AI and Machine Learning
This is not a complete article: This is a draft, a work in progress that is intended to be published into an article, which may or may not be ready for inclusion in the main wiki. It should not necessarily be considered factual or authoritative.
To get the most out of our clusters for machine learning applications, special care must be taken. A cluster is a complicated beast that is very different from your local machine that you use for prototyping. Notably, a cluster uses a distributed filesystem, linking many storage devices seamlessly. Accessing a file on /project feels the same as accessing one from the current node; but under the hood, these two IO operations have very different performance implications. In short, you need to choose wisely where to put your data.
The sections below are a starting point for machine learning practitioners looking for solutions, or just getting started working with our clusters.
Python
Python is very popular in the field of machine learning.
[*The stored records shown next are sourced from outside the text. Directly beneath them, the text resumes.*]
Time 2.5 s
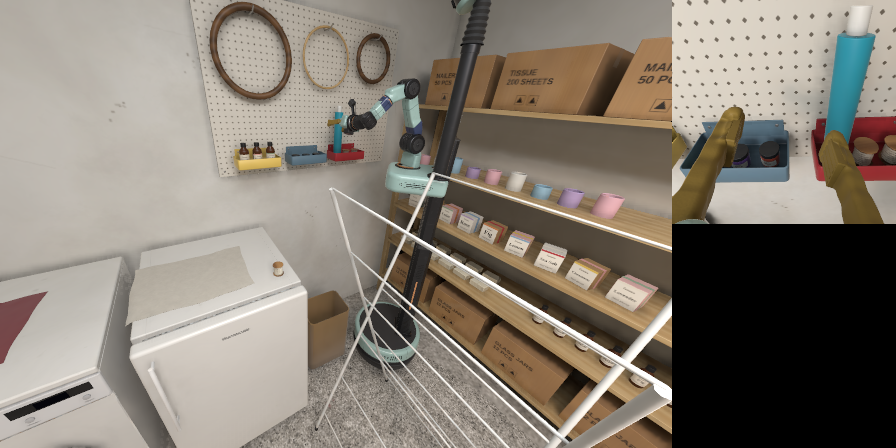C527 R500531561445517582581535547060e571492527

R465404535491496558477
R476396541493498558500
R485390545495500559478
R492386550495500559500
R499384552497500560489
If you (plan to) use it on our clusters, please refer to our documentation about Python to get important information about Python versions, virtual environments on login or on compute nodes, multiprocessing, Anaconda, Jupyter, etc.
Useful information about software packages
Please refer to the page of your machine learning package of choice for useful information about how to install, common pitfalls, etc.:
Datasets containing lots of small files (e.g. image datasets)
In machine learning, it is common to have to manage very large collections of files, meaning hundreds of thousands or more. The individual files may be fairly small, e.g. less than a few hundred kilobytes. In these cases, problems arise:
- Filesystem quotas on Compute Canada clusters limit the number of filesystem objects;
- Your software could become be significantly slowed down from streaming lots of small files from /project (or /scratch) to a compute node.
On a distributed filesystem, data should be stored in large single-file archives. On this subject, please refer to Handling large collections of files.